从代码角度看,Monitor 启动有五个步骤:
preinit() -> bootstrap() -> _reset() -> ms_dispatch() -> refresh_from_paxos()
PreInit
monitor进程启动的时候,会初始化paxos及其服务,如果服务需要特殊初始化。调用流程如下:
Monitor::preinit() -> Monitor::init_paxos() -> FooService::init()
Bootstrap
monitor进程在很多情况下会重新进入bootstrap流程,这个过程会重启服务。调用流程如下:
Monitor::bootstrap() -> Monitor::_reset() -> PaxosService::restart() -> FooService::on_restart()
Refresh
决议完成后,需要更新决议的内容。调用流程如下:
Paxos::do_refresh() -> Monitor::refresh_from_paxos() -> PaxosService::refresh() -> FooService::update_from_paxos()
Active
更新完成后,需要执行最开始的回调,然后重新回到 active 状态,服务需要重载 PaxosService::on_active 接口。
Process
Paxos 模块定位是,paxos 算法模型+消息发送,数据只是 bytes;PaxosService 模式的定位是有数据类型的 paxos,并提供根据数据类型的一些方法,比如 monmap。调用流程如下所示:
PaxosService::dispatch() -> PaxosService::propose_pending() -> PaxosService::encode_pending()
依次看一下代码:
bool PaxosService::dispatch(MonOpRequestRef op)
{
// ...
// 确认选举的 epoch 值越来越大
if (m->rx_election_epoch &&
m->rx_election_epoch < mon.get_epoch()) {
dout(10) << " discarding forwarded message from previous election epoch "
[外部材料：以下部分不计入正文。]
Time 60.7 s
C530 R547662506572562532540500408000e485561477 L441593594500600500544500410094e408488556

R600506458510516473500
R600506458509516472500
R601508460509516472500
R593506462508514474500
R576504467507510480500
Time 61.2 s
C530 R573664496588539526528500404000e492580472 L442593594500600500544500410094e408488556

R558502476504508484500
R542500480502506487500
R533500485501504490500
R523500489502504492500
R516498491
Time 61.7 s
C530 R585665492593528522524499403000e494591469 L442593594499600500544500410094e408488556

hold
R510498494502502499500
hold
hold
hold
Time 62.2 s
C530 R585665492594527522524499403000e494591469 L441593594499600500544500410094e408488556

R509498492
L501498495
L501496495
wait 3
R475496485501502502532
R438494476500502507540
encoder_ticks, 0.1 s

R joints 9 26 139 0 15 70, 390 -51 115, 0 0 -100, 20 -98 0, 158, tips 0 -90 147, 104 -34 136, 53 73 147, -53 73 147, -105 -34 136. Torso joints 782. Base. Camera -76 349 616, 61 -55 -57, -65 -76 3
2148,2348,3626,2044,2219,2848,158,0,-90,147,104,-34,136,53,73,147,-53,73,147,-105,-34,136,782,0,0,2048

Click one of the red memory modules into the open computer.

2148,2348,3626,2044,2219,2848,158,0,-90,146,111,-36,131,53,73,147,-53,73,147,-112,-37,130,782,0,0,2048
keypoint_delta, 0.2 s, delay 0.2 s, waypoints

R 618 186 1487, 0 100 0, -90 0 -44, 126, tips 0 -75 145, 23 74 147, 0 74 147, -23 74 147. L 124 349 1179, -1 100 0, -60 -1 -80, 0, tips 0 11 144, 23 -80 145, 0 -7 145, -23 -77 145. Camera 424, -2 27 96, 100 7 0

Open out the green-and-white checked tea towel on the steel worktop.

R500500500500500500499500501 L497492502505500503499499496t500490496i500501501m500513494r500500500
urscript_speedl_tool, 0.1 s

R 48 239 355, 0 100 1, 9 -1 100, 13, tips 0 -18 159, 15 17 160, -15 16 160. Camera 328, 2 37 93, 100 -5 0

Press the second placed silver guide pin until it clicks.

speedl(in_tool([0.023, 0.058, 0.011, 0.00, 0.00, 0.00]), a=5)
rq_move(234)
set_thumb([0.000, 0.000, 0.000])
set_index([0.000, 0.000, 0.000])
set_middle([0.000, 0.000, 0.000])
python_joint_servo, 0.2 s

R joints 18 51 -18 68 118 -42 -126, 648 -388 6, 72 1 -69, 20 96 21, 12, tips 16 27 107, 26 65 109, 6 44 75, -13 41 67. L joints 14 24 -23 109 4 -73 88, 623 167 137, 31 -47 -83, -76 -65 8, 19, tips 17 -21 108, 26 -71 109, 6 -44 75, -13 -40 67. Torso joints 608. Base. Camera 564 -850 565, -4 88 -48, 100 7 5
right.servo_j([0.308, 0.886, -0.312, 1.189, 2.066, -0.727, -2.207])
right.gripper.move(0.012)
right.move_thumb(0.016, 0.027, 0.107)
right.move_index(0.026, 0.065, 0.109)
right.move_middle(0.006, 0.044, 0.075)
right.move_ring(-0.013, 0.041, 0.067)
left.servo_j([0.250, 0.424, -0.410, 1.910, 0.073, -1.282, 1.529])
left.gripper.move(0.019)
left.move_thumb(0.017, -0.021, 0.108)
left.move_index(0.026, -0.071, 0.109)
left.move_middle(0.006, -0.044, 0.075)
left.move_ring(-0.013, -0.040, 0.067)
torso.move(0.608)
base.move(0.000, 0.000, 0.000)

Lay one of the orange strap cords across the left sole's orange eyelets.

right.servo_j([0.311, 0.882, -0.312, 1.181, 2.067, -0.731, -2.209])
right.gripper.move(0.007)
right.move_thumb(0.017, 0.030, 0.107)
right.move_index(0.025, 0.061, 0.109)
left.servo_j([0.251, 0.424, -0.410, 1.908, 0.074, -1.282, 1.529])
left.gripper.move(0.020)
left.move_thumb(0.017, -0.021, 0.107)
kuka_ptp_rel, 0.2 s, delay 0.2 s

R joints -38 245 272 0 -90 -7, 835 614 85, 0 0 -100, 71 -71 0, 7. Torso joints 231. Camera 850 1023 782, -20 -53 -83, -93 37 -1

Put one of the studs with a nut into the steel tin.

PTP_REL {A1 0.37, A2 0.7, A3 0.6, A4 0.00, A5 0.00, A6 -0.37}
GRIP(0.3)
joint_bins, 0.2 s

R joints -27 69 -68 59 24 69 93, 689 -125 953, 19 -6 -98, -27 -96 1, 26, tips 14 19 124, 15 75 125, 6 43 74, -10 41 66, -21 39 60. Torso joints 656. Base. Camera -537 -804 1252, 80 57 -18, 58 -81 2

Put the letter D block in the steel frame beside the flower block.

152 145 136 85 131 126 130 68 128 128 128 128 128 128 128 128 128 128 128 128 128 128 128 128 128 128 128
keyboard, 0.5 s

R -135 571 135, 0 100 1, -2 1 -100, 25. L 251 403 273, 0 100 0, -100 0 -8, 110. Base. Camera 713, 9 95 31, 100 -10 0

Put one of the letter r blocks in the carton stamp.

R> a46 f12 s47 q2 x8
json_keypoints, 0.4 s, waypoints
<< m->rx_election_epoch << " < " << mon.get_epoch() << dendl;
return true;
}
// 确认客户连接处于激活状态。
if (m->get_connection() &&
!m->get_connection()->is_connected() &&
m->get_connection() != mon.con_self &&
m->get_connection()->get_messenger() != NULL) {
dout(10) << " discarding message from disconnected client "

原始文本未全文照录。